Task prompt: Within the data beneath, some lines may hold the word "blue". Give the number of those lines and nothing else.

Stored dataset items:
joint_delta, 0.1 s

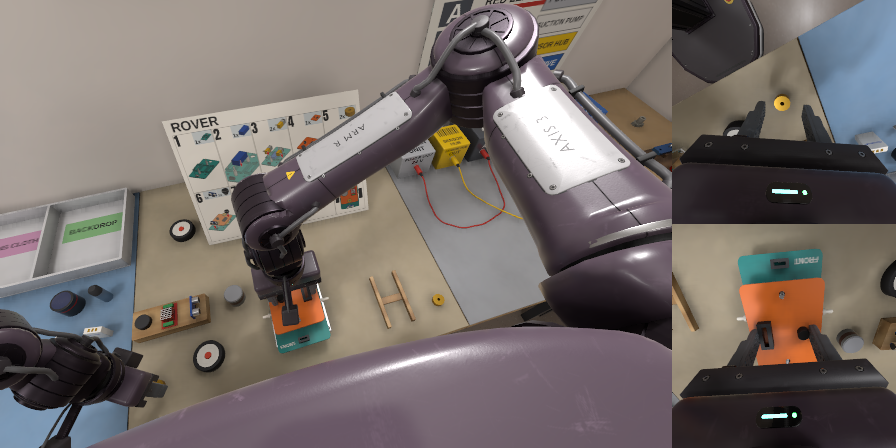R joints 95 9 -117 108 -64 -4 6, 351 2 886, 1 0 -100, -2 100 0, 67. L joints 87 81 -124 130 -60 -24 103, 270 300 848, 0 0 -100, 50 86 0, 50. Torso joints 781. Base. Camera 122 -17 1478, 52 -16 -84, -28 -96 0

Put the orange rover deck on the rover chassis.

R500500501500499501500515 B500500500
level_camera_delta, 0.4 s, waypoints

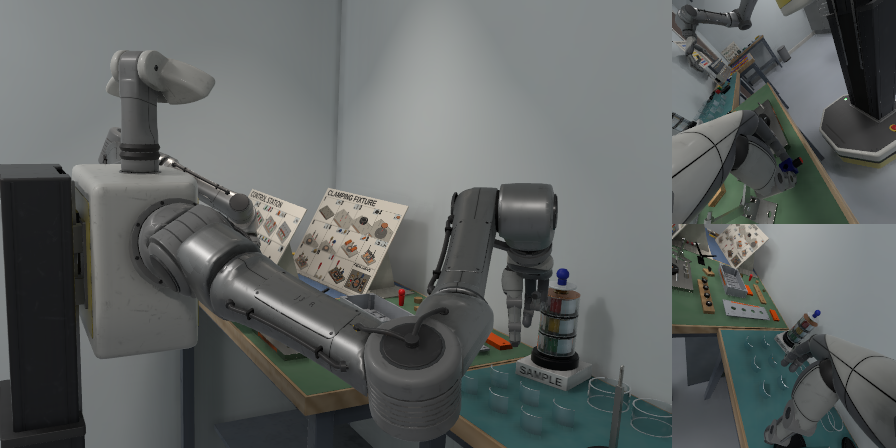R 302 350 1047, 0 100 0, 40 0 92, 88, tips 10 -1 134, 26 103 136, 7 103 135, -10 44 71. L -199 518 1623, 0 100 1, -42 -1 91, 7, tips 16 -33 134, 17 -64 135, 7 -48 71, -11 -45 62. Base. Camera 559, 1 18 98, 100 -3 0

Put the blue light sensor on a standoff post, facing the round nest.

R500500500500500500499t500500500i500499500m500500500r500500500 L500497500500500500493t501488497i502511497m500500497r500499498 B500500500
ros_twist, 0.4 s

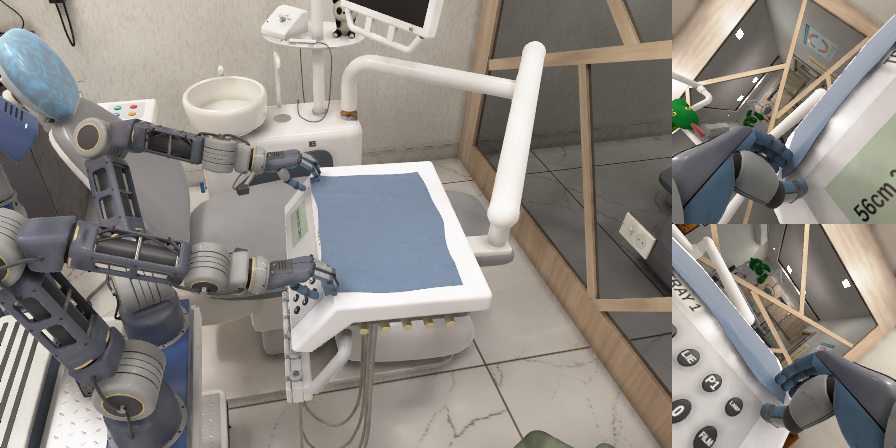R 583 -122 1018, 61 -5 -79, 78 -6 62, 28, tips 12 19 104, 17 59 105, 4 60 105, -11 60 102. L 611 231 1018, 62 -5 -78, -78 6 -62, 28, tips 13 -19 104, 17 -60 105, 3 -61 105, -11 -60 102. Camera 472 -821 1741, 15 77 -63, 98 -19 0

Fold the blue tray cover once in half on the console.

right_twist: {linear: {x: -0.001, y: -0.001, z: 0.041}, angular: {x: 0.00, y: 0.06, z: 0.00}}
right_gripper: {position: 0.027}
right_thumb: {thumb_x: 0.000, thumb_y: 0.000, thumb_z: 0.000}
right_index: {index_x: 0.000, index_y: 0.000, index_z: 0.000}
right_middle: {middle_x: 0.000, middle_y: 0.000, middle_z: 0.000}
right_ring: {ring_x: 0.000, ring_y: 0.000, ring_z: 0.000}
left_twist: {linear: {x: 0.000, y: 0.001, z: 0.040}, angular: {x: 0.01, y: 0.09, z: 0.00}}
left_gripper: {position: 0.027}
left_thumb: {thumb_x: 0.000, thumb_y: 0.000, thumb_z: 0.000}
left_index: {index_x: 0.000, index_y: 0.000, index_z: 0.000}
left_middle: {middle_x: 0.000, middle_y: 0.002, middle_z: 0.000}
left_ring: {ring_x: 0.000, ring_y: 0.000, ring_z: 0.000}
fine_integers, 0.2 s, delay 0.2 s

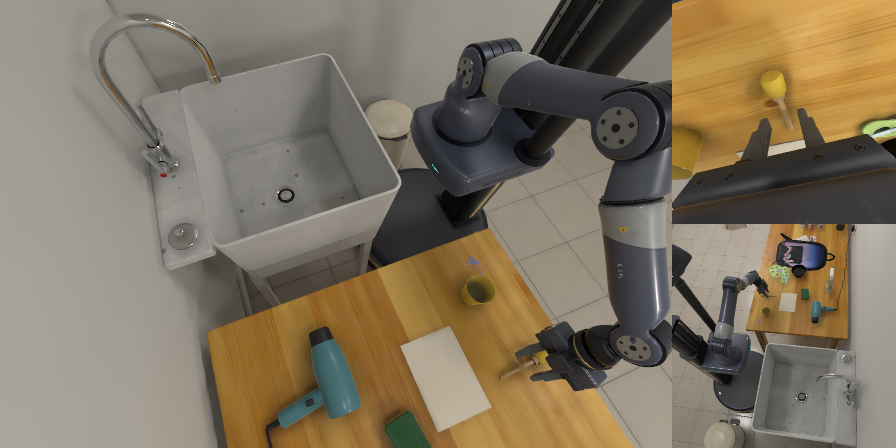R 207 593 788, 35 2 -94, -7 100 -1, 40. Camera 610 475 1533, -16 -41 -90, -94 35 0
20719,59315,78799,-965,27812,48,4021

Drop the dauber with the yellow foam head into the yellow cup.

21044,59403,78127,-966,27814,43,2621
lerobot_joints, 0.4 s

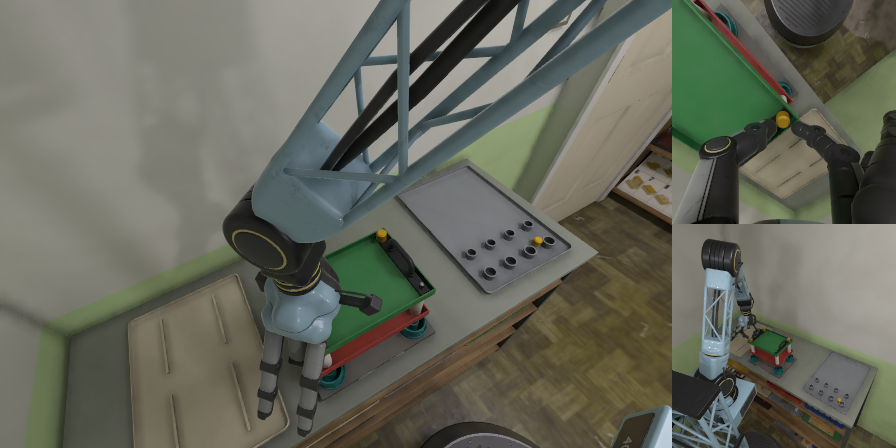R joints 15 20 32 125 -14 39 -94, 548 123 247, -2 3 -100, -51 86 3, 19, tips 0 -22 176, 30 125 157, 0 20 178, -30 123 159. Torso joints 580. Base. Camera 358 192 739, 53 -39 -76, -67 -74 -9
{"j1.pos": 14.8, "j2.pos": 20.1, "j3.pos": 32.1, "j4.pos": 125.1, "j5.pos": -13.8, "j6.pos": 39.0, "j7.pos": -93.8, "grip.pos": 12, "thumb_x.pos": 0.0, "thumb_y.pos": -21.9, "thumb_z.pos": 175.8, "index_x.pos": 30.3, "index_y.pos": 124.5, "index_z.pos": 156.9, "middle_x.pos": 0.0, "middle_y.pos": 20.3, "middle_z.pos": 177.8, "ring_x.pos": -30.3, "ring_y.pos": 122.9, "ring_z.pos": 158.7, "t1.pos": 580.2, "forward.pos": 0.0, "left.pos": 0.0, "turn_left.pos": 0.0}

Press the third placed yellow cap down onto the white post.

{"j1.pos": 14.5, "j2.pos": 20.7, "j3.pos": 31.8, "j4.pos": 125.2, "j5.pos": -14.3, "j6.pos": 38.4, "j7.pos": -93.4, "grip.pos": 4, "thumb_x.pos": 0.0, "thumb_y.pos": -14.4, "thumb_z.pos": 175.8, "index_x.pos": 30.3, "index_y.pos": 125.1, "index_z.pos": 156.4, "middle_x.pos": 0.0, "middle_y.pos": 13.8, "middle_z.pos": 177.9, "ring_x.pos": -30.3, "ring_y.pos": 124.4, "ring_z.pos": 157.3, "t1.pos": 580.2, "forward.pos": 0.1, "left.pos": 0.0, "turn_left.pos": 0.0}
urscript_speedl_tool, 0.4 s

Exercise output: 2